Ana: Ich habe einmal geträumt, wie ein paar Diebe zu mir nach Hause kamen und dort ein Päckchen voller Drogen versteckten. Ich weiß zwar nicht, wie ein Drogenpaket aussieht, aber in meinem Traum hatte es die Optik eines Weihnachtsgeschenks. Sie verstauten das Ganze unter einem Sessel in meinem Wohnzimmer und ich hatte unglaubliche Angst. Als ich dann aufwachte, musste ich erstmal sicherstellen, dass da wirklich nichts war.

Dragisa: Manchmal träume ich, dass ich im Schlafanzug zuerst auf der Toilette sitze oder durch meine Wohnung laufe und mich dann urplötzlich an einem öffentlichen Ort befinde.

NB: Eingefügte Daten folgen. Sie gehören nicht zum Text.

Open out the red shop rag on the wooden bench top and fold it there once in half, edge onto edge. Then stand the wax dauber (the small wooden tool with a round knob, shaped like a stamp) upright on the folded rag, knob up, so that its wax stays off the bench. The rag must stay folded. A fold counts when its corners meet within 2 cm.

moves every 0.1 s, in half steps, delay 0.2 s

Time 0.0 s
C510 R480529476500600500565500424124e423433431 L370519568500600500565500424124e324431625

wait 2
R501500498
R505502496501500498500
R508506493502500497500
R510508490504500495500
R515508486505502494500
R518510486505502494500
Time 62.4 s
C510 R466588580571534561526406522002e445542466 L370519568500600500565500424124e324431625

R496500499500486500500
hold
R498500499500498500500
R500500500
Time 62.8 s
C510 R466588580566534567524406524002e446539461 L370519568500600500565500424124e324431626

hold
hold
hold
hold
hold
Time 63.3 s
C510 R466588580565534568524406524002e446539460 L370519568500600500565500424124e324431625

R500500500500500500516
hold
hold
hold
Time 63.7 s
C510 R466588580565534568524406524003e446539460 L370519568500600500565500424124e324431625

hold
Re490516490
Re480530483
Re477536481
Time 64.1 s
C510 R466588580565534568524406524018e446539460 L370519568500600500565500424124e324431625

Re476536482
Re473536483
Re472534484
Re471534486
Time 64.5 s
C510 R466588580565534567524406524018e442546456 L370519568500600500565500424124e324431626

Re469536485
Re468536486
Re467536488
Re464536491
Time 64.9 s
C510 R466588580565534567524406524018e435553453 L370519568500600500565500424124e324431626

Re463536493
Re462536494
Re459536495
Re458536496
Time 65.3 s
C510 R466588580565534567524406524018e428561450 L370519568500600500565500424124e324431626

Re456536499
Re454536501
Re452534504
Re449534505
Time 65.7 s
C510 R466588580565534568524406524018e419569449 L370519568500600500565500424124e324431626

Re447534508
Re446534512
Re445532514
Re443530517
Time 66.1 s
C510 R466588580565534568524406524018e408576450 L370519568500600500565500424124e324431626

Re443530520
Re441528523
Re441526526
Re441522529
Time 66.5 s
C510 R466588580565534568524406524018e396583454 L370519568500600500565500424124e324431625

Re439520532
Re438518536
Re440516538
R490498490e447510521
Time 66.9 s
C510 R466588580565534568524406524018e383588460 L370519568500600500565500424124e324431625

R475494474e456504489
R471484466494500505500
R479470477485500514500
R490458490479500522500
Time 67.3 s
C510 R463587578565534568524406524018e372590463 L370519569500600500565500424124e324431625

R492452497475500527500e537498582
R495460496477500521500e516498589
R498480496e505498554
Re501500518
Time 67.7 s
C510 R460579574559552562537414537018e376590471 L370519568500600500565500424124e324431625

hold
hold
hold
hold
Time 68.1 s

Dieser Umstand ist dann natürlich total peinlich.

Gibt es bei euch auch Träume, die immer wieder vorkommen?
Nicola: Als Kind habe ich oft davon geträumt, wie ich falle—und das die ganze Nacht. Irgendwie gefiel mir das jedoch, weil es sich angefühlt hat, als würde ich fliegen. Und selbst im Wachzustand gab es im Bett bestimmte Liegepositionen, die sie anfühlten, als würde ich fliegen—zum Beispiel wenn sich mein Kopf unterhalb meiner Schultern befand. Das hatte wohl irgendwas damit zu tun, wie das Blut ins Gehirn fließt. Ich war ein komisches Kind.

Dragisa: Ich bin in einem Bergdorf großgeworden und träumte immer, wie ich zusammen mit meinen Geschwistern Erdbeeren pflücken ging. Ich erinnere mich noch genau an den grünen Wald und die roten Erdbeeren. Dann finge es jedoch an zu regnen und es entwickelte sich ein heftiges Gewitter. Ich hatte nach dem Aufwachen immer den Eindruck, als sei das Ganze wirklich passiert—aber dem war nie so.

Ana: Ich träume oft von Paris, obwohl ich selbst noch nie dort war. Da Paris ja auch den Spitznamen „Stadt der Lichter" trägt, stelle ich mir natürlich auch immer viele Lichter vor. Wenn ich von der Stadt träume, dann ist es dort immer nachts und um mich herum sind Tausende Lichter, viele große Plätze, unzählige Menschen und wunderschöne Gebäude. Dazu kann ich dann noch das Wasser der Brunnen hören. Das ist für mich Paris. Im Garten meiner Eltern befand sich früher außerdem ein Torbogen und ich stelle mir den Arc de Triomphe genauso vor wie diesen Torbogen.

Und was war der komischste Traum?
Nicola: Einmal habe ich geträumt, wie ich mit meinem Vater durch einen Wald spaziert bin, in dem an den Bäumen anstelle von Blättern Trompeten hingen. Und genau diese Trompeten haben wir dann auch gepflückt. Als ich in eine der Trompeten blies, kam da nur ein mickriger Pfeifton raus. Deswegen meinte ich zu meinem Vater: „Die ist noch nicht reif, wir nehmen einfach eine andere." Und so sind wir zusammen weiter durch den Wald gezogen und haben Trompeten gepflückt. Irgendwie war das doch ziemlich süß.